Why not: s/should/could
And for the conspiracy-minded: s/working for/commanded by
Really twisted addon to the latter: s/code vendors/anti-virus vendors
Another episode in "preaching to the converted".
Slashdot: stuff for news, nerds that matter, matter for news, stuff that nerd
True.
However, if anyone out there is running a honeypot as a hobby or are new to setting them up, some good advice on a more secure Windows configuration can be found here. Specifically, it details how to cripple DCOM using a hex editor and reconfiguring other networking services. Good advice, even if you don't use their product. Be careful, you may lose some desktop functionality.
See, I have this co-worker who constantly fucks up his machines. He's supposed to be a programmer/analyst/tech support guy just like me (small company, you wear a lot of hats), but everytime something comes up, I have to handle it because his computer is broken.
"I can't build a working EXE, my Visual Studio is screwed up!" "I can't dial into that customer, because my modem isnt working" "I can't VPN in because my computer crashes when I fire up the Cisco client".
He's incompetent, but I'm dubious he's this incompetent. I traded him the machine in my office when I got a new one, everything worked perfectly. A week later, his VPN and Visual Studio are broken. I really dont have the time to keep rebuilding his machine for him. Of course, he claims he doesn't know how to reinstall Office or VStudio, etc..
I think he does it so he won't have to do actual work. I end up doing everything because he always has an excuse. When he's on site, his laptop is broken, so he has to phone in all the code changes he wants, I have to do it, cut an EXE and email it out. Of course, it's double bonus for him. Anything he fucks up on site, he can just blame me for, since I'm actually doing the work remotely.
It's pissing me off, and it makes our company look like a bunch of morons. My archetypal PHB thinks he's just the cats ass because he comes in "early" every morning (he shows up at 8:45 to drink coffee and read the paper, we open at 9. Sheesh).
Anyhow, this sounds like a decent product. I'm downloading the evaluation version now. I'll reinstall his machine one last time, ghost it, install this. Next time I hear "I can't dial in because my modem is screwed up", I'll reboot his box and it'll be fixed.
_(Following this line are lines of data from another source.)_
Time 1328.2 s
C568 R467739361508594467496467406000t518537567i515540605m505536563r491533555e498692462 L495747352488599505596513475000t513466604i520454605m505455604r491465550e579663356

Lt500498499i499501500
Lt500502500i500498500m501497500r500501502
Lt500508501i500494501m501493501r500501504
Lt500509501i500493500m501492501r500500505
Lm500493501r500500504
I don't need no instructions to know how to rock!!!!
From the article...
Like previous versions of MyDoom, this one too seems to be listening on certain ports for commands. Ullrich pings each port, but the virus does not react.
That's a neat trick.
I guess they mean "ping" as in "connected to a TCP or UDP port in some manner", and not the usual "send ICMP ECHO_REQUEST", which I don't believe has anything to do with "ports".
Ah, journalism.
What were the skies like when you were young?
It's pretty good. I couldn't get around it in Windows after they blocked real mode programs. Before that I had to crack the BIOS password and then boot Knoppix, then delete key files. And sometimes the fucker still came back.
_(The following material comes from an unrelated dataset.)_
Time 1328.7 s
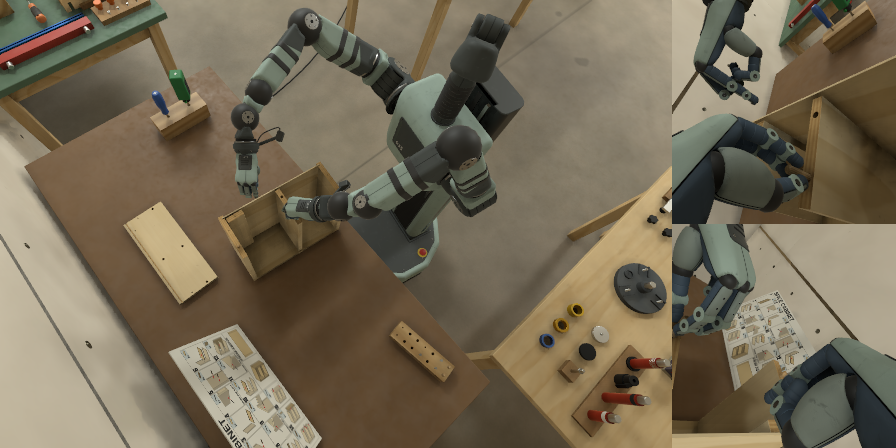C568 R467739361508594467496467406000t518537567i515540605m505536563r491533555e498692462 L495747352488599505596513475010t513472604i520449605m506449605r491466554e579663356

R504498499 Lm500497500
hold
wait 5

So from my independent analysis, I'd say DeepFreeze is good. I haven't done any code-tracing, though, so I don't know if some buffer overflow would ruin the whole thing. It wouldn't surprise me, though.
Closed source is what it is.
My other car is first.
Just to add to what the others have said, my father also runs a school computer lab, and I fix things for him when I come home to visit every couple months. He is a drafting teacher close to retirement and knows CAD software inside and out but less so when it comes to administrating the network etc, although he is still picking things up. Oh and the school district's computer people are incompetent.
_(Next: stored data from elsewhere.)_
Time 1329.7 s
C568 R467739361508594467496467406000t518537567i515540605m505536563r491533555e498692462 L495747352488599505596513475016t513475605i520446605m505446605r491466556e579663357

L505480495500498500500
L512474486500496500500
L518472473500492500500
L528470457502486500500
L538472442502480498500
We use DeepFreeze in the lab and it works very well. I have yet to find or hear about any way for the student to mess up the machine as long as it boots off of the drive that DeepFreeze is installed on. Hanging out in script kiddy channels I heard a lot of people asking how to hack DF, but no one had any answers, other than boot disk. So if you disable booting from CDROM and floppy in the BIOS and use a BIOS password, then short of opening the case or figuring out your password, there is really no way that the user can mess things up.